Plaintiffs in securities fraud litigation under the PSLRA must also allege facts which demonstrate scienter. Comshare, 183 F.3d at 548; Zuckerman, 4 F.Supp.2d at 622. Scienter is a "mental state embracing intent to deceive, manipulate or defraud." Ernst & Ernst v. Hochfelder, 425 U.S. 185, 193 n. 12, 96 S.Ct. 1375, 47 L.Ed.2d 668 (1976). The PSLRA provides that securities fraud plaintiffs must "state with particularity facts giving rise to a strong inference that the defendant acted with the required state of mind." 15 U.S.C. § 78u-4(b)(2). A "plaintiff may survive a motion to dismiss by pleading facts that give rise to a `strong inference' of recklessness." Comshare, 183 F.3d at 550. Plaintiffs may meet the heightened pleading requirements of Rule 9(b) and the PSLRA, as applied to Section 10(b), by "pleading facts which identify circumstances indicating Defendants' conscious or reckless behavior, so long as the totality of the allegations raises a strong inference of fraudulent intent." Zuckerman, 4 F.Supp.2d at 623; see also Robertson, 32 F.Supp.2d at 447.

III. LEGAL ANALYSIS
A. Sufficiency of Plaintiffs' Allegations Under the PSLRA

Plaintiffs have sufficiently alleged facts supporting their Section 10(b) claim which satisfy the requirements of Rule 9(b) and the PSLRA. Plaintiffs have alleged — by time, place, content and speaker — the statements which they allege were false and misleading. See, e.g., Second Amended Complaint, ¶¶ 31-32, 35, 48, 52, 61, 63. Plaintiffs have explained factually why they believe the statements were false. Id., ¶¶ 33, 36, 44, 51, 53, 58, 61, 63. Plaintiffs have identified which defendant or defendants are charged with which allegedly false statements, or have identified the statement as one disseminated through a corporate document. Id., ¶¶ 34, 48, 52.

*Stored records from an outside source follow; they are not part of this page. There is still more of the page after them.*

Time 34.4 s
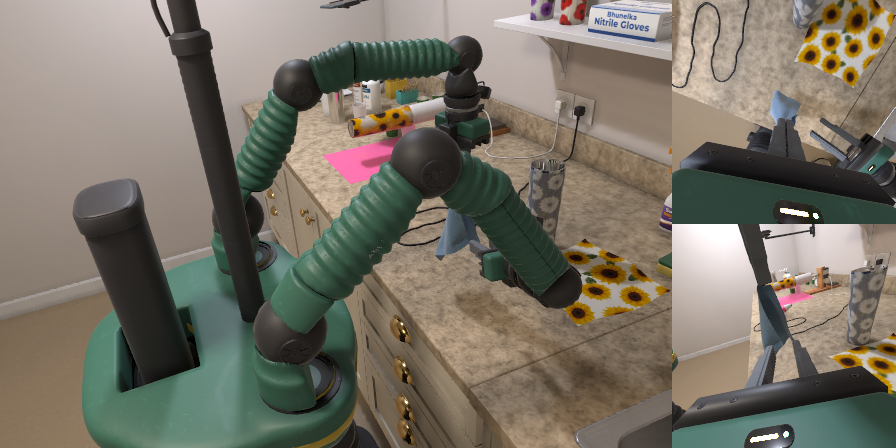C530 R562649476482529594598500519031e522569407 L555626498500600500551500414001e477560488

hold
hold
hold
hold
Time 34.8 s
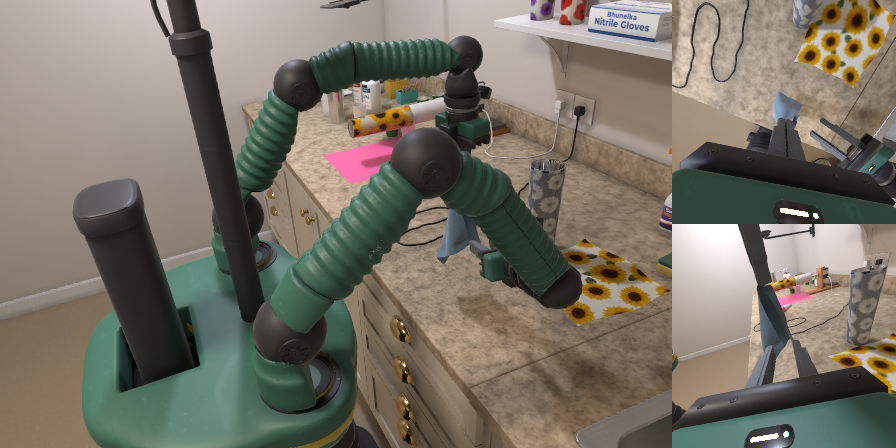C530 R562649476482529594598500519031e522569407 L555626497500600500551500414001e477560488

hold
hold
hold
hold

On the issue of scienter, the Court concludes that the Second Amended Complaint provides sufficient factual detail to "give rise to a strong inference that the defendant acted with fraudulent intent." Plaintiffs have satisfied their burden by alleging knowledge, conscious action, and recklessness. Id., ¶¶ 14, 53, 63, 77.

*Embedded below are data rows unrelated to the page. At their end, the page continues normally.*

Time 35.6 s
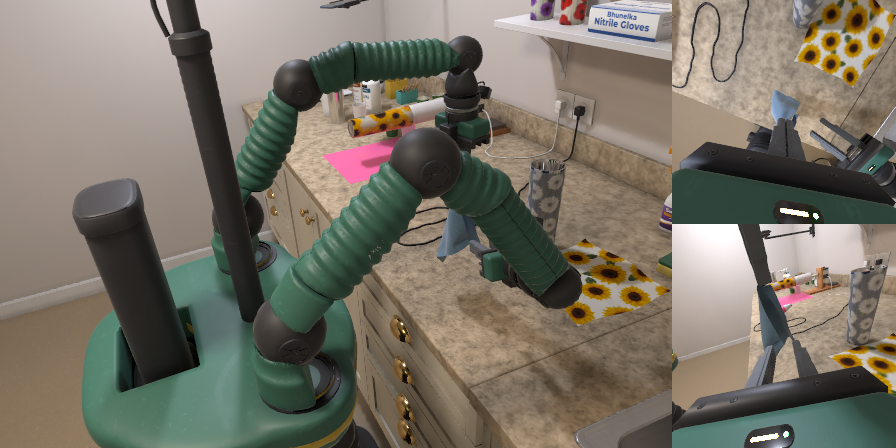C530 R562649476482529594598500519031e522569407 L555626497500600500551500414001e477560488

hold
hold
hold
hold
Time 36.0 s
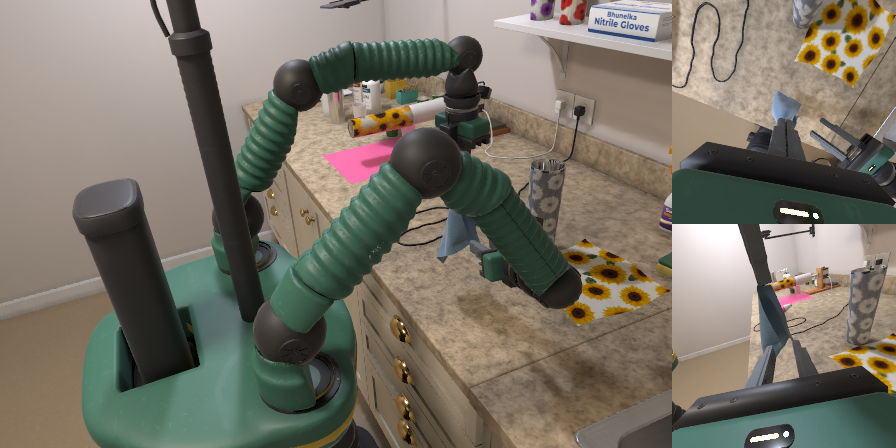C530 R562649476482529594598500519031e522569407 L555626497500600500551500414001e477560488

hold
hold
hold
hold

Plaintiffs have alleged facts supporting the reliance element of their securities fraud claim by alleging a fraud on the market. Id., ¶ 68-69. Contrary to Defendants' argument, the "fraud-on-the-market" doctrine can properly be applied in securities fraud cases involving securities traded in the over-the-counter market. See Finkel v. Docutel/Olivetti Corp., 817 F.2d 356, 364 (5th Cir.1987), cert. denied, 485 U.S. 959, 108 S.Ct. 1220, 99 L.Ed.2d 421 (1988).